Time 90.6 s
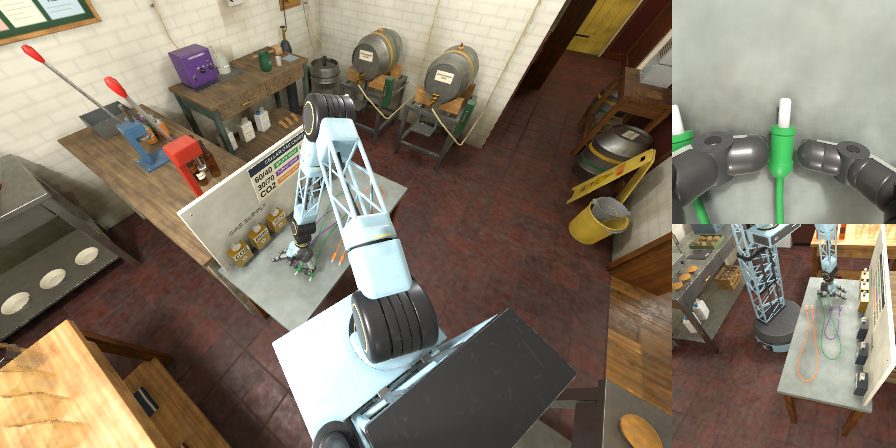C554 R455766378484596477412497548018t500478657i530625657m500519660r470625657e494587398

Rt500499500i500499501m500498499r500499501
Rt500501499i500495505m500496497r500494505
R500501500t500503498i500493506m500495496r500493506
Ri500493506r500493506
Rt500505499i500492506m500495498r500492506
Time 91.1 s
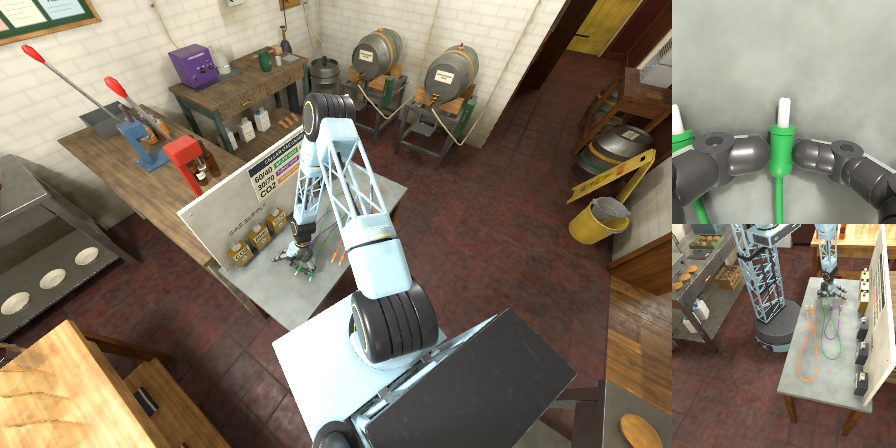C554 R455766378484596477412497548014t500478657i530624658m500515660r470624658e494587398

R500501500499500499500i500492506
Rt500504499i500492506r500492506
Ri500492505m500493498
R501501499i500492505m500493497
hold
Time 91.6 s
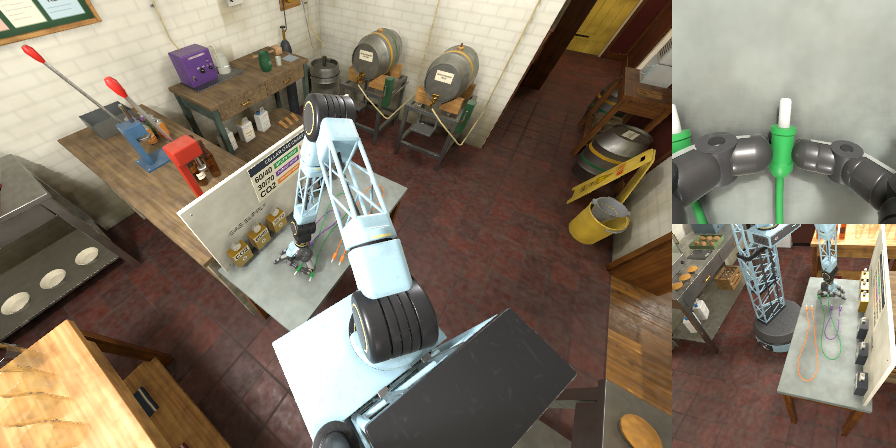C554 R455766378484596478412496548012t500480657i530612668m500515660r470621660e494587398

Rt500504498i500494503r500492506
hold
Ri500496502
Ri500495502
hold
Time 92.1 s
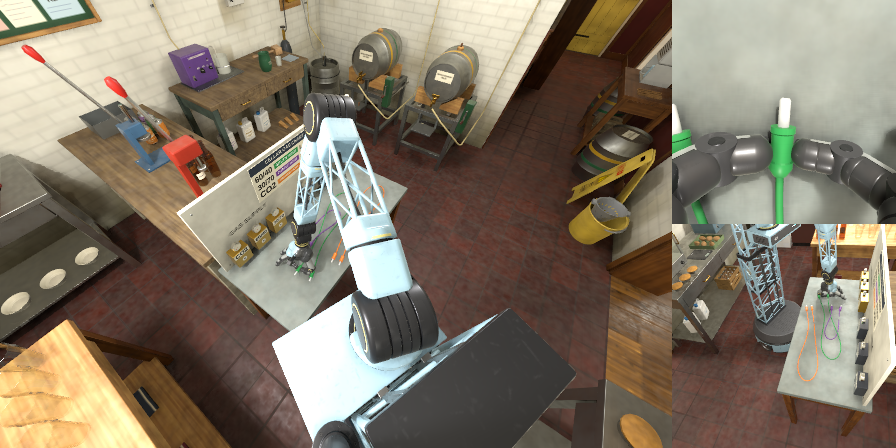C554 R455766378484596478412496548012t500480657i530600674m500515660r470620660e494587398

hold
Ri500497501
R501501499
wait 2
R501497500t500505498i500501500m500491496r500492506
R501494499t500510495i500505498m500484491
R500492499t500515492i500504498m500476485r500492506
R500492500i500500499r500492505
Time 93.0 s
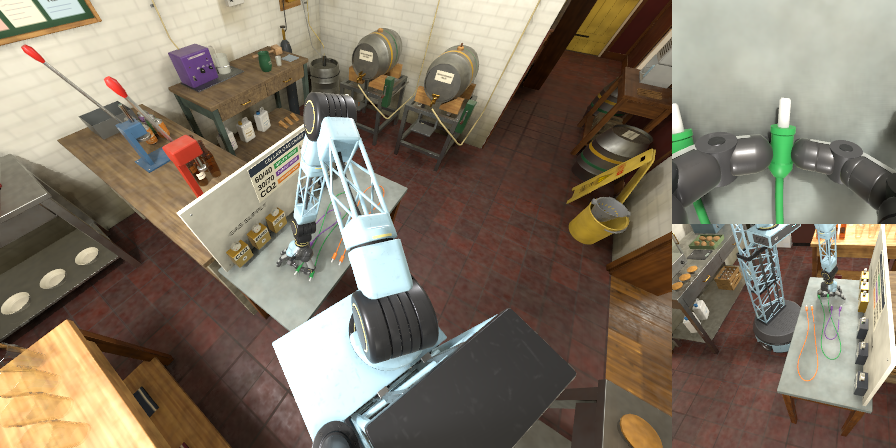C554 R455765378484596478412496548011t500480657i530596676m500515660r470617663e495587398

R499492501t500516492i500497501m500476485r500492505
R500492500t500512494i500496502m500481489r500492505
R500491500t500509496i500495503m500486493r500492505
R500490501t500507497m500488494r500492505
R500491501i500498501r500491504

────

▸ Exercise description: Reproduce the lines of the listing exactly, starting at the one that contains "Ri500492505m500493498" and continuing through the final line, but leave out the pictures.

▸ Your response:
Ri500492505m500493498
R501501499i500492505m500493497
hold
Time 91.6 s
C554 R455766378484596478412496548012t500480657i530612668m500515660r470621660e494587398

Rt500504498i500494503r500492506
hold
Ri500496502
Ri500495502
hold
Time 92.1 s
C554 R455766378484596478412496548012t500480657i530600674m500515660r470620660e494587398

hold
Ri500497501
R501501499
wait 2
R501497500t500505498i500501500m500491496r500492506
R501494499t500510495i500505498m500484491
R500492499t500515492i500504498m500476485r500492506
R500492500i500500499r500492505
Time 93.0 s
C554 R455765378484596478412496548011t500480657i530596676m500515660r470617663e495587398

R499492501t500516492i500497501m500476485r500492505
R500492500t500512494i500496502m500481489r500492505
R500491500t500509496i500495503m500486493r500492505
R500490501t500507497m500488494r500492505
R500491501i500498501r500491504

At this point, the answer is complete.